EUGENE, OREGON
University of Oregon

A new Mu induced mutation whose phenotype is suppressed in Mu-inactive tissue
--Michelle Nolasco and Alice Barkan

A Mu induced mutation, hcf106, was described previously, whose phenotype is modulated by the phase of Mu activity (Martienssen, R et al., EMBO J. 8:1633-1639,1989; Martienssen et al., Genes Dev. 4:331-343, 1990). Plants homozygous for hcf106 are pale green, non-photosynthetic, and seedling lethal when Mu is in its active phase. However, in Mu-inactive plants, the mutant phenotype is suppressed, i.e. leaves are dark green, and plants are viable. We have recently identified a new Mu-induced mutation whose phenotype responds in an analogous fashion to the phase of Mu activity.

psa1 arose in the Mu stocks propagated by the Hake and Freeling groups. Mutant seedlings are pale green with very small revertant sectors, and are non-viable due to the absence of the photosystem I complex.
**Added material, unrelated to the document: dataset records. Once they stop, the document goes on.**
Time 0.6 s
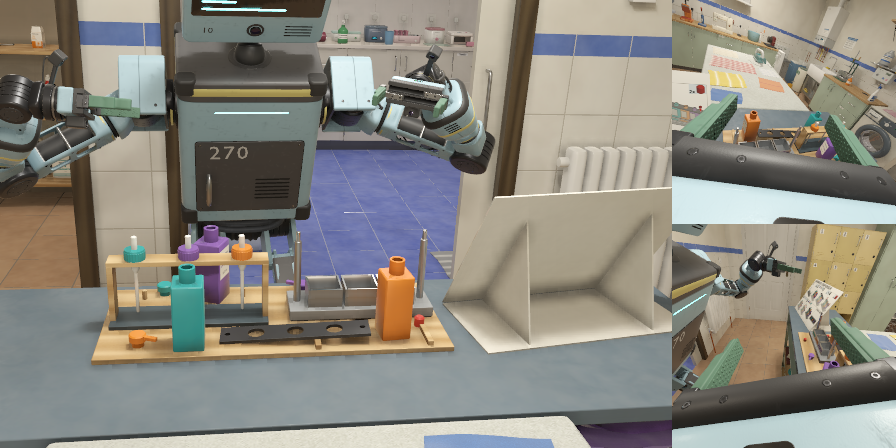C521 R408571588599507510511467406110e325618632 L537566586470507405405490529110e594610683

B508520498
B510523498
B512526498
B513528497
Rare plants in families segregating psa1 have large sectors of dark green tissue in young pale green leaves, with each successive leaf containing an increasing proportion of dark green tissue. This phenotype is very similar to that exhibited by hcf106 plants in which Mu became inactive during somatic development (Martienssen et al., 1990).

To test the possibility that suppression of the psa1 phenotype in dark green tissue was correlated with a change in Mu methylation status, DNA purified from pale green and dark-green sectors of two such plants was cut with HinfI and analyzed by Southern hybridization using a Mu1 probe. Dark green sectors from these plants contained primarily methylated Mu elements whereas pale green sectors from the same plants contained primarily unmethylated Mu elements. Fully mutant plants contained only unmethylated Mu elements. Therefore, the loss of the mutant phenotype in leaf tissue correlates with increased methylation of Mu elements.

Currently, we are testing this correlation between Mu methylation and suppression of the mutant phenotype by analyzing more sectored plants. To confirm that the mutant allele is retained in such plants, we will attempt to recover the mutant phenotype by crossing a viable Mu-inactive plant derived from a sectored seedling with a Mu-active plant heterozygous for psa1. In the future, the molecular mechanism will be elucidated that leads to suppression of the mutant phenotype in tissue containing methylated Mu elements. It will be interesting to compare this mechanism with that described previously for hcf106 (Barkan and Martienssen, Proc. Natl. Acad. Sci. USA 88:3502-3506, 1991).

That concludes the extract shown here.